Error 1: “Roles are not being passed in the token”

• Cause: The realm roles are not included in the JWT token.
• Solution: Ensure that the client has the correct settings to include realm roles in the token. In the Client settings, make sure Client Scopes are configured to include roles.

Error 2: “Role not found”

• Cause: The role might not be created or assigned properly.
• Solution: Double-check that the role exists in the Roles section and ensure that it’s correctly assigned to the user.

Error 3: “Permission denied, user doesn’t have the required role”

• Cause: The user doesn’t have the correct roles assigned or they are not mapped properly.
• Solution: Verify that the role is correctly assigned to the user. Check the Role Mappings tab under the user profile to ensure the role is correctly assigned.

Error 4: “Role not recognized by client”

• Cause: The client is not recognizing the realm role because it has not been mapped to a client role.
• Solution: Go to the Clients section and ensure that the realm role is mapped to the client role.

Best Practices and Security Considerations

• Use Composite Roles: For efficient role management, use composite roles to group multiple roles together.
• Limit Roles: Assign only necessary roles to users.
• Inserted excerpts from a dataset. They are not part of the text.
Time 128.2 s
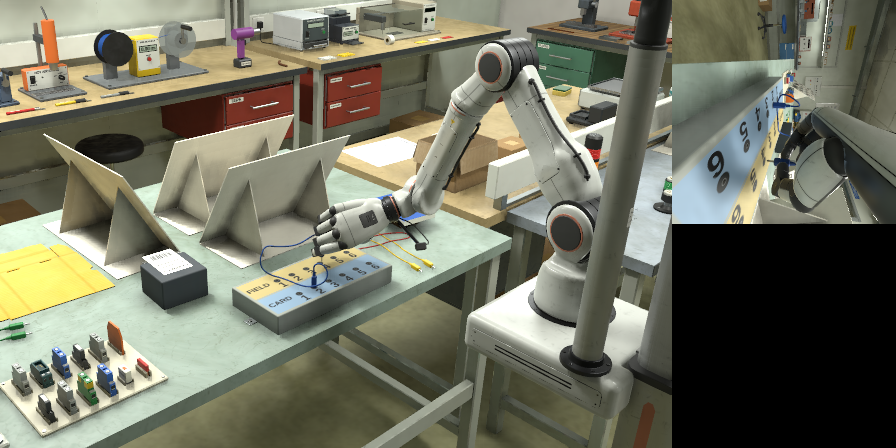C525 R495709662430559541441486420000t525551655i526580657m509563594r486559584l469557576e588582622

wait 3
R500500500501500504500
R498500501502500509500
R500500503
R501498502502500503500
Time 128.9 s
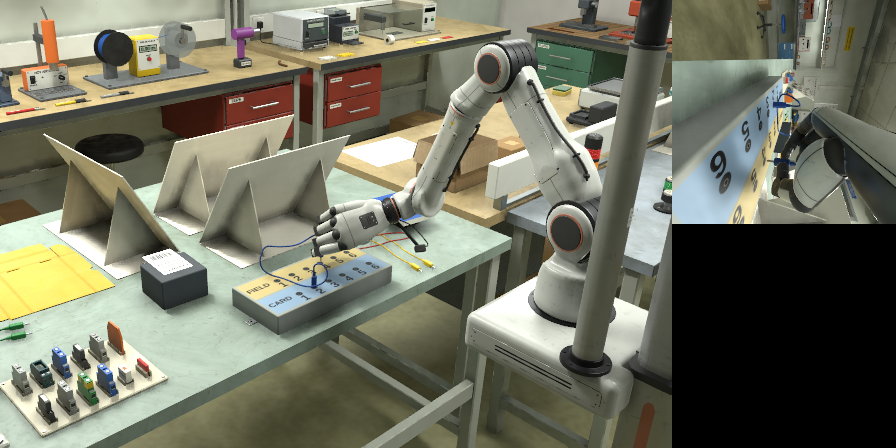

Following the principle of least privilege will minimize security risks.
• Regular Audits: Periodically review user roles and permissions to ensure that no unnecessary roles are assigned to users.
• Token Expiry: Set appropriate token expiry and refresh intervals to mitigate the risk of compromised tokens.

Conclusion

Keycloak provides a powerful and flexible mechanism for managing roles and permissions using realm roles. By defining roles at the realm level, you can easily manage user access to resources across multiple applications. This tutorial has covered everything from creating and assigning realm roles to troubleshooting common errors. By following best practices and understanding the underlying mechanisms, you can secure your applications effectively using Keycloak.

For more advanced use cases, consider integrating with client roles, composite roles, and Role-Based Access Control (RBAC) to provide even more granular access control.